While many of us understand the basic functions of our life insurance policies, it is not uncommon for questions to arise long after we have purchased the policy.

To help you address your policy problems, we’ll answer four of the most common life insurance questions to help you understand and control your life insurance policy.

Questions answered

How do I file a life insurance claim?

To begin the claims process, you will need to obtain a couple of copies of the policy holder’s death certificate. If you are having trouble getting copies of the death certificate at the hospital or coroner’s office, your funeral director should be able to get you a copy.

Next, you will need to contact your life insurance agent. Your agent will help you complete the necessary documentation to file the claim. If you are not sure who the insured’s agent was, you can contact the insurance company directly and someone will help you file the claim. Remember to bring a copy of your agent’s death certificate, as this will be necessary to ensure prompt submission of the claim.

How will I receive the death benefit?

Once the life insurance claim is submitted, you will need to choose how the life insurance proceeds will be allocated.

According to the Insurance Information Institute (III), there are generally four ways to distribute the death benefit:

Lump sum. Receive your entire death benefit in one payment.

Disposition of specific interests. The insurance company pays you both principal and interest on a pre-arranged schedule.

Annuity. Receive guaranteed income for life. However, the amount you receive depends on the benefit amount, your gender and age at the time of the insured’s death.

Interest income. The life insurance company retains the income, but pays you the interest on the policy. Therefore, the death benefit remains intact and goes to a second beneficiary after your death.

Regardless of which option you choose, you should receive the proceeds from the policy within days of filing the claim. Life insurance companies are required by law to pay claims in this way. For the guidelines under which your insurer must pay a claim, contact your state insurance division.

What should I do if I can’t find the policy?

Unfortunately, there is no database for purchased life insurance policies. That is why it is very important to know where the insured’s life insurance policy is at all times. However, there are a few things you can try to locate a lost policy.

You can start by trying to determine:

  • What company could have issued the policy?
  • Which agent may have issued the policy
  • Whether the policyholder had life insurance through an employer, union, or other group.

The III recommends trying to locate that information by:

Search for records, storage areas and safe deposit boxes. There you can find insurance-related documents, old checks, premium payment receipts, or policy notices.

Get in touch with the legal and financial advisers of the insured. Past and current consultants may have information about the deceased’s life insurance.

Contact the insured’s employer (s).
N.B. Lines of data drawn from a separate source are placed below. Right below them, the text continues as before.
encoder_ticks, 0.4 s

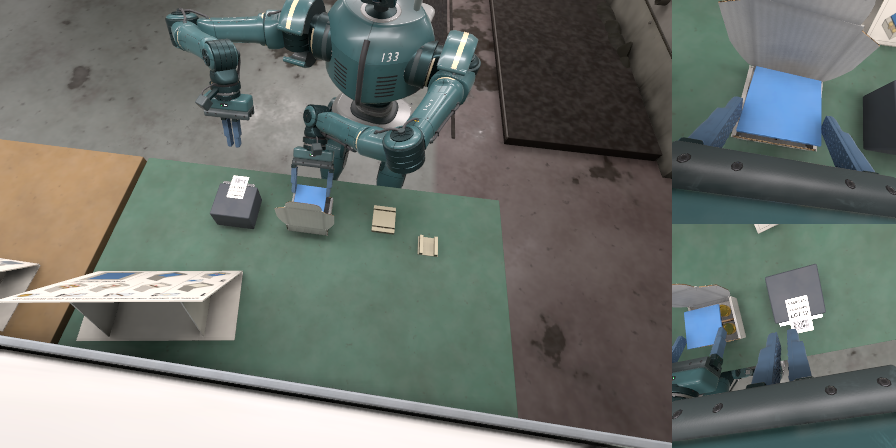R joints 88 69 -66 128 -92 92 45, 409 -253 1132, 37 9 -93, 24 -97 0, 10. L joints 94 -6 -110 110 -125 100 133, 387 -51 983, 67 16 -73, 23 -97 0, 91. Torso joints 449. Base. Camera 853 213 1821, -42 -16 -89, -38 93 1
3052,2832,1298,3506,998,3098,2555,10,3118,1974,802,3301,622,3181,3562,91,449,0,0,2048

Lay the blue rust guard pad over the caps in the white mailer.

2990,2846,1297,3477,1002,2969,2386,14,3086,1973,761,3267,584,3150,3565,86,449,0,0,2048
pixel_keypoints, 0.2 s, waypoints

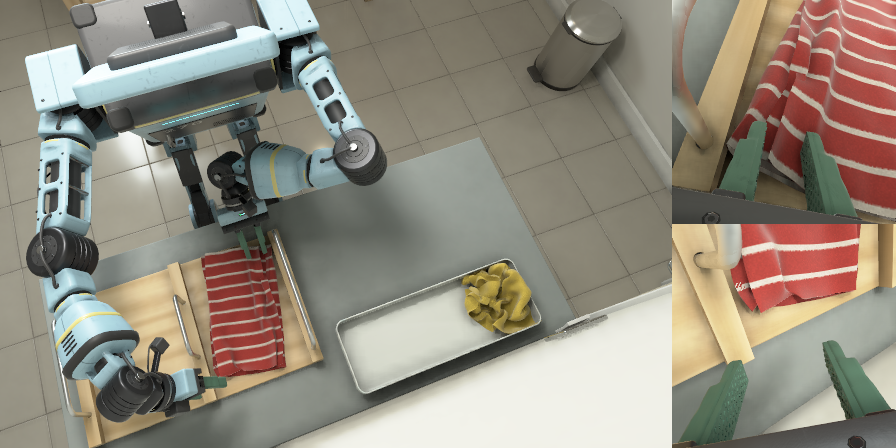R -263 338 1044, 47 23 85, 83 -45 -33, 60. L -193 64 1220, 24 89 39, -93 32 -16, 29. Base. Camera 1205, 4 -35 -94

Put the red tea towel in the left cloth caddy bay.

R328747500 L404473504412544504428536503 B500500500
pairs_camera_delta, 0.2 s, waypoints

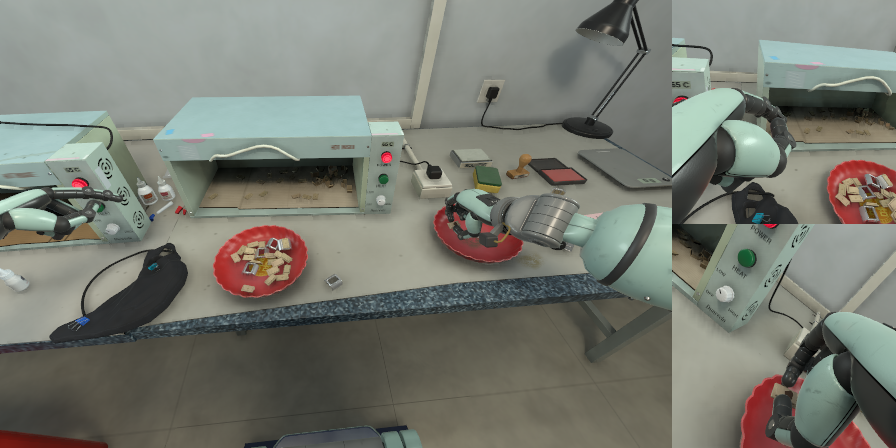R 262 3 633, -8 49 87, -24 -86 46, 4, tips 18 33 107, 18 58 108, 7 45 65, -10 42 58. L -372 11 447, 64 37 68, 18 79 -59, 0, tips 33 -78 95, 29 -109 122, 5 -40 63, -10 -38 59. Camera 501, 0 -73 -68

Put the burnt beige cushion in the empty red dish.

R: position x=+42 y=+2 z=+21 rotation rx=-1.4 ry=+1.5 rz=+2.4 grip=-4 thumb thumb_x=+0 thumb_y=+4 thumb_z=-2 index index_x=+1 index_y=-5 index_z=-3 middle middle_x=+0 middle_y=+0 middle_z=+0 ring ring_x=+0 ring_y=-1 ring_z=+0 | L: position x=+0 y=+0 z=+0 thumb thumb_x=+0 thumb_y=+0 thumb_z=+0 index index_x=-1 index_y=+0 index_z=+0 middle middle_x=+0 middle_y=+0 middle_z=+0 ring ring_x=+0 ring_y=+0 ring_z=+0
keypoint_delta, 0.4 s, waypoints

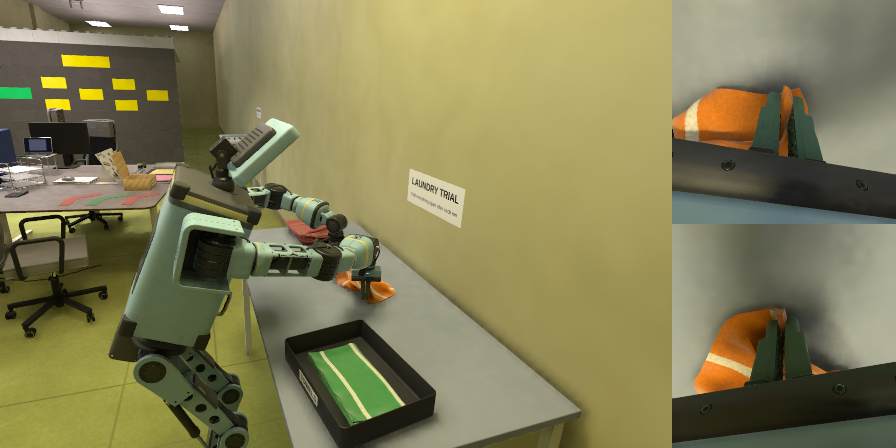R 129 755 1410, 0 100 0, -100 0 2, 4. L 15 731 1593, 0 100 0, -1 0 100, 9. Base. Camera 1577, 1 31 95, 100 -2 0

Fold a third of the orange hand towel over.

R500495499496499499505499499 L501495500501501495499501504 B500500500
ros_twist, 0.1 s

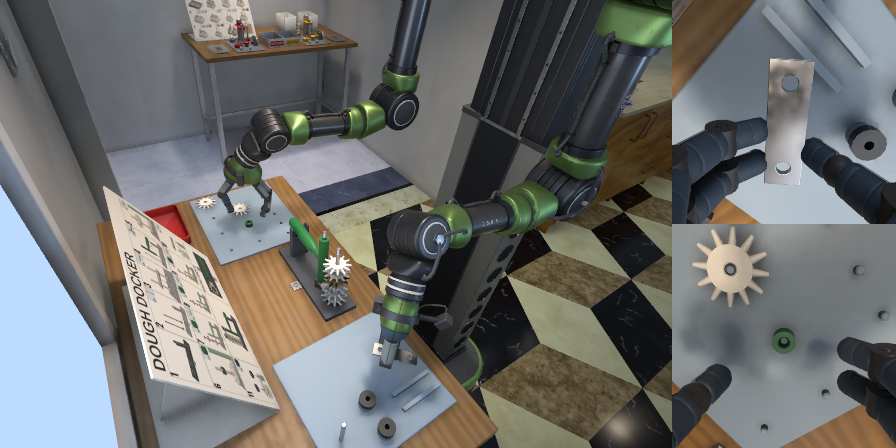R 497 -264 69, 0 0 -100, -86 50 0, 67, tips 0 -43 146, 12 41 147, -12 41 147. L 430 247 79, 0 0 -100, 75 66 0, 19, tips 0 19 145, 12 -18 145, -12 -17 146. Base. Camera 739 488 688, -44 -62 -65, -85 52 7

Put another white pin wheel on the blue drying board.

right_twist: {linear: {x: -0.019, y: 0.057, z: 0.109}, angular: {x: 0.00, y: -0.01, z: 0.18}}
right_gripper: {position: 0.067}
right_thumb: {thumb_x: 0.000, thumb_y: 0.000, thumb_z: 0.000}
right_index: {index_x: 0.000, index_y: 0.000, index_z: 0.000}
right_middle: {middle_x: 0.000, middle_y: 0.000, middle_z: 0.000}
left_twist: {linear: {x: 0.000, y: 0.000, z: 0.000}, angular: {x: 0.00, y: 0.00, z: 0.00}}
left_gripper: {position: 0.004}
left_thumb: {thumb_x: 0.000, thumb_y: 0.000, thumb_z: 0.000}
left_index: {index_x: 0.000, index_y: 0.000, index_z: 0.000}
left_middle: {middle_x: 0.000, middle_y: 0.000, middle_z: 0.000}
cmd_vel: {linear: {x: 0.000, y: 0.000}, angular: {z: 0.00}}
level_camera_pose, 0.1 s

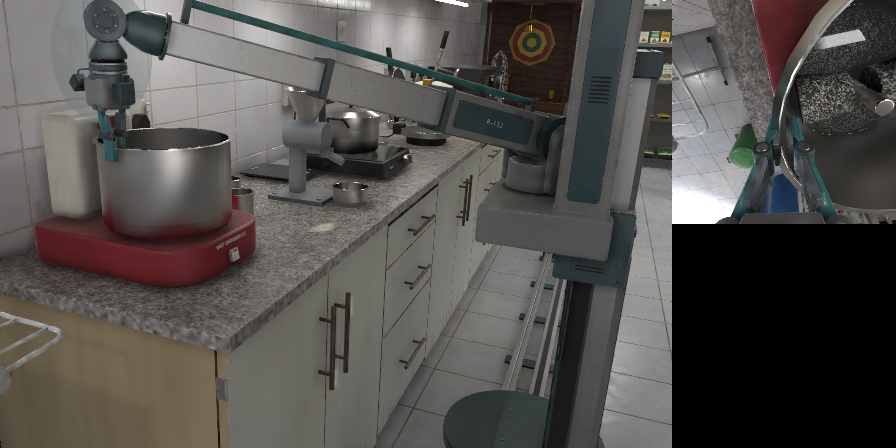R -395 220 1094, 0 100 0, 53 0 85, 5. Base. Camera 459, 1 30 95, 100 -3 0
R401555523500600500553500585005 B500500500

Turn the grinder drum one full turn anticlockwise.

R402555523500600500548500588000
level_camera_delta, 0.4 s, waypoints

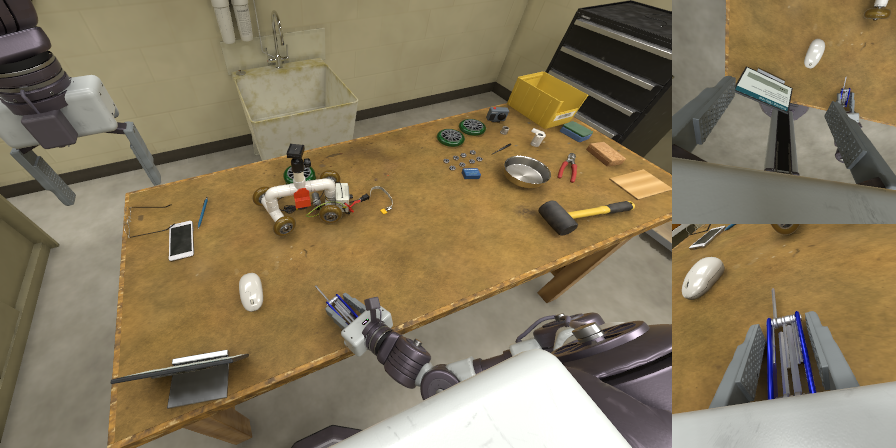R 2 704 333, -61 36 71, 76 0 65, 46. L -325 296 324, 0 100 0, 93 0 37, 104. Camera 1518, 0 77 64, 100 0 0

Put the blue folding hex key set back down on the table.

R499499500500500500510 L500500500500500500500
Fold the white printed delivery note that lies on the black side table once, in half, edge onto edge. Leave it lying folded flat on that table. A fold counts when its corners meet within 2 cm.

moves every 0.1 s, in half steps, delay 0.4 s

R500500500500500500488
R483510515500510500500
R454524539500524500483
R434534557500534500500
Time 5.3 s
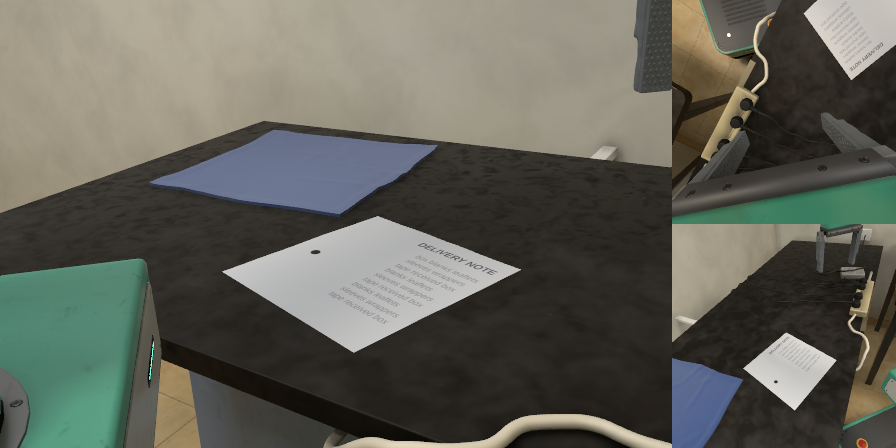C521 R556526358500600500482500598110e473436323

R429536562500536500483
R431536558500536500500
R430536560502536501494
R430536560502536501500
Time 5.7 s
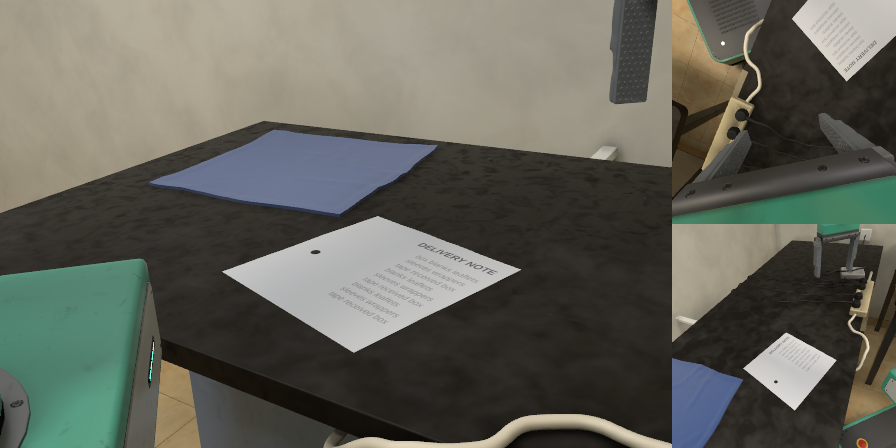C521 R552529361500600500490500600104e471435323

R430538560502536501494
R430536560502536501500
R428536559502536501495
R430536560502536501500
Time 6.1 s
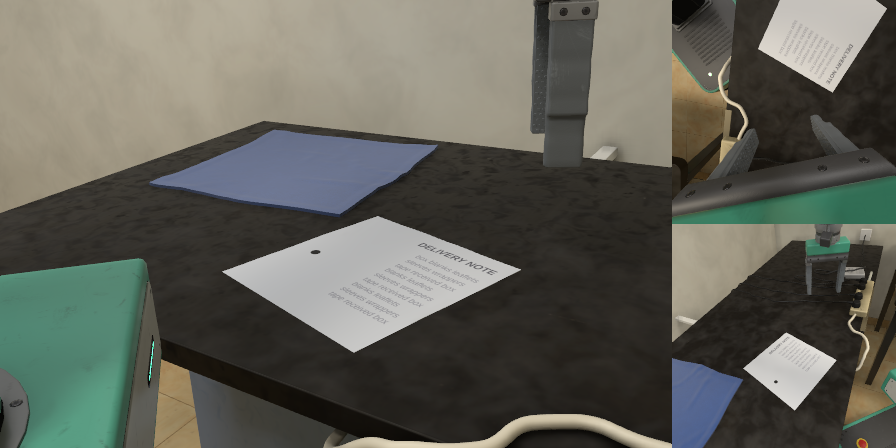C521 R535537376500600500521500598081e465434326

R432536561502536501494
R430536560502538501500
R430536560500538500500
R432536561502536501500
Previous and / or current employers will be able to tell you if the policyholder had a group life insurance policy.

Verification of tax returns. By checking previous tax returns, you can find interest income from or paid to a life insurance company.

Checking the mail. Even if the policy was paid, the insurance company will send an annual premium or dividend notice regarding the policy.

Checking north of the border. If there is a possibility that the policy was purchased in Canada, you can contact the Canadian Life and Health Insurance Association at (800) 268-8009, or visit them online.

Polling the MIB database. While there is no database for life insurance policyholders, there is a database for life insurance applicants. For $ 75, you can search the MIB database, and while it’s rarely worth it (MIB finds about one in five policies), it might be worth a try.

If these tips still do not result in the location of a lost policy, contact your own agent, attorney, or financial advisor, as they may have additional recommendations.

What if I can’t pay my life insurance premiums?

Financial difficulties can fall on anyone. If this happens to you and you cannot pay your life insurance premium, you need to know what to expect.

Generally speaking, if you have a term life insurance policy, not paying your premiums will result in an expired policy, which means that the policy will be automatically canceled and you probably won’t see any product from the policy.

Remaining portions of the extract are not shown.